Containerizing Interactive R Markdown Documents

R Markdown is a reproducible authoring format supporting dozens of static and dynamic output formats. Let's review why and how you should containerize Rmd files.

The rmarkdown package is behind the versatility of R Markdown with dozens of standard and community-provided output formats, ranging from HTML, Word, and PDF, to slides, books, and interactive documents. This abundance of awesomeness is a direct continuation of a long line of predecessors: Sweave/LaTeX, knitr, and pandoc. Its success is the foundation upon which Quarto is built on.

The htmlwidgets R package provides the basis for interactive JavaScript widgets that you can embed in HTML outputs. These are pre-rendered objects that respond to various gestures, like hover and click events. You just render the document once, and you are done until the next time when the document needs updating.

True reactivity, however, requires a lot more JavaScript heavy-lifting – i.e. using Observable – or you can use Shiny as the runtime for the R Markdown document. Such documents require a web server to watch for reactive updates in the background. This makes them effectively Shiny apps.

As with any type of Shiny app, a lot of the hosting options out there require the Shiny app to run inside of a Docker container (e.g. Heroku, ShinyProxy, Fly). Because interactive R Markdown documents differ from Shiny apps in subtle ways, serving them is also slightly different. In this post, we review how to "dockerize" R Markdown documents with different runtime environments.

Prerequisites

We will use the script from the analythium/rmarkdown-docker-examples GitHub repository.

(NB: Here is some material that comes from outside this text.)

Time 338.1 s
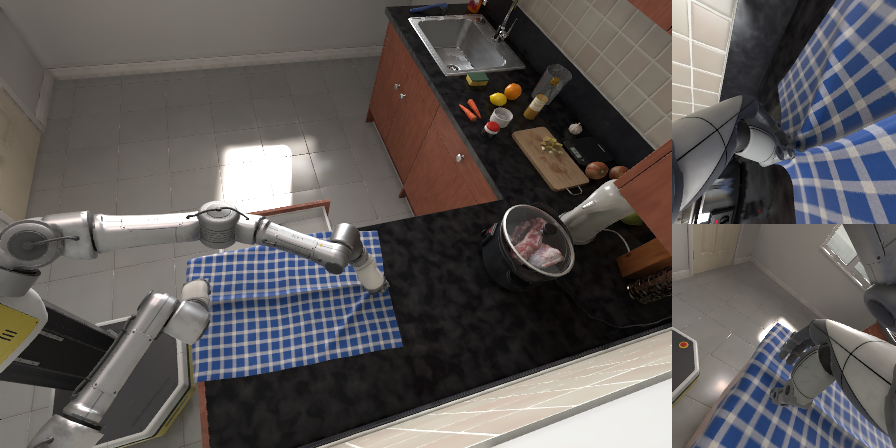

You can also pull the following two Docker images:

docker pull eddelbuettel/r2u:20.04
docker pull nginx:alpine

Runtime: Shiny

The way to make R Markdown document interactive/reactive is to add runtime: shiny to the document’s YAML header. Now you can add Shiny widgets and Shiny render functions to the file’s R code chunks. This way the rendered HTML document will include reactive components.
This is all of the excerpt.